This article was updated on June 24, 2019.
In my last blog post, “Three things you should know about Ethernet PHYs,” I discussed the evolution of Ethernet and the most essential information about the Ethernet physical layer transceiver (PHY). In this post, I’ll pick up where I left off and discuss how Ethernet PHYs are shifting modern markets.
Ethernet was invented over 40 years ago. Fast-forward through the standardization of IEEE 802.3 (10Mbps Ethernet PHYs) and into the world of 1995 – the era of “fast Ethernet,” where nominal data rates could reach up to 100Mbps. As part of this technological boom, National Semiconductor invented the industry’s first 10/100Mbps Ethernet PHY, a speed that’s still used predominantly even in today’s modern markets. What was even more impressive was the fact that National included a feature called auto-negotiation, which allowed the Ethernet PHY to operate at 10Mbps or 100Mbps without the need for human intervention. Both of these facets were considered a massive reinvention for Ethernet technology. As a result, new markets began emerging for the Ethernet PHY.

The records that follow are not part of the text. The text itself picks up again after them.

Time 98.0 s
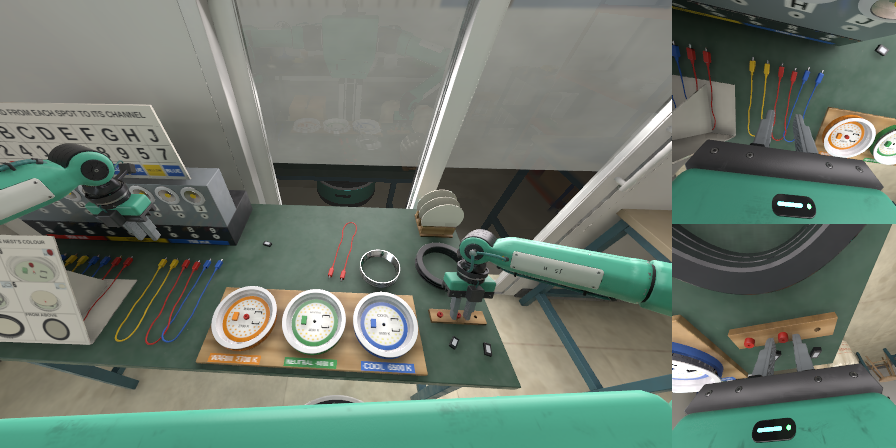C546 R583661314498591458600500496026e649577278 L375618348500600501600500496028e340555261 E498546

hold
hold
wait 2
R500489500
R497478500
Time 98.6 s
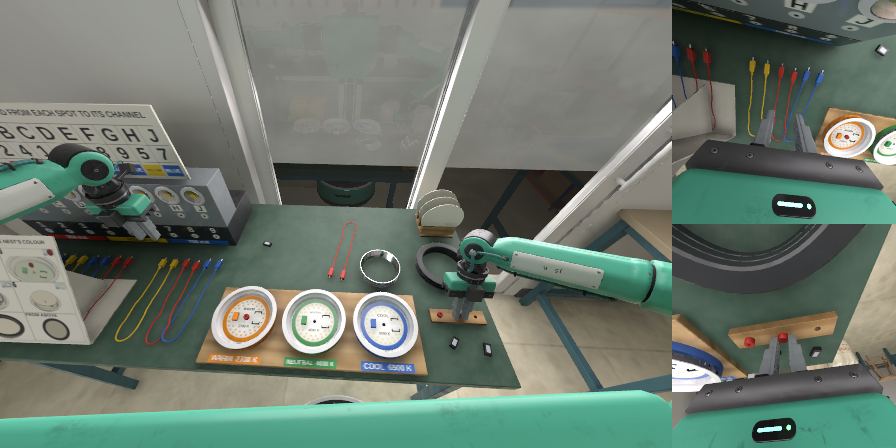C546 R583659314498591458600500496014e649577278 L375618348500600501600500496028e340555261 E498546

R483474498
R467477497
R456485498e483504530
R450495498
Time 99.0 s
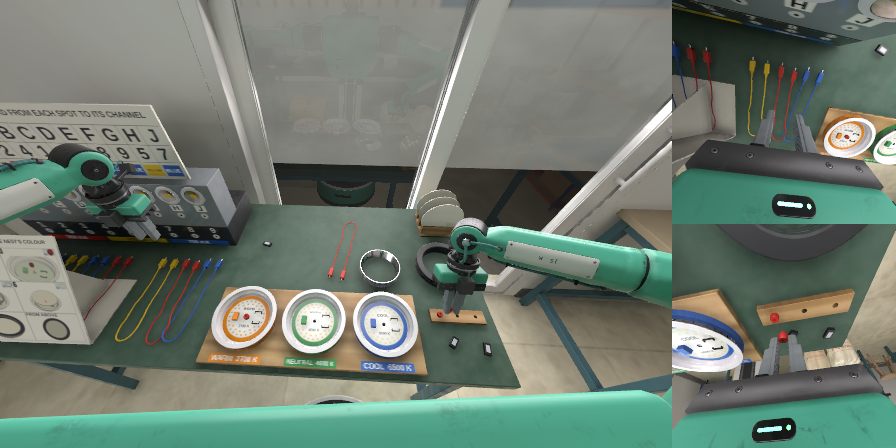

Figure 1: Ethernet PHYs are integrated into applications such as automotive diagnostics, robotic assembly lines and set-top boxes
In today’s markets, Ethernet technology is drastically changing the dynamics of how we efficiently transfer data. Ethernet PHYs are integrated into everything from automotive diagnostics to robotic assembly lines to set-top boxes, as shown in Figure 1. Ethernet PHYs are evolving to meet market demand due to three main factors:
Today’s technological applications require electronics to provide a more real-time response. An Ethernet PHY architected and designed for such applications can provide improved link times and low latency. You can find an example of why low deterministic latency is important in a robotics assembly line. Robots need to be timed extremely precisely in order to optimize assembly time and reduce defects. If the Ethernet PHY did not have low deterministic latency, the processor would have to increase the delay between each action the robot takes. Multiplied hundreds or thousands of times, such delays would drastically increase assembly time and reduce throughput.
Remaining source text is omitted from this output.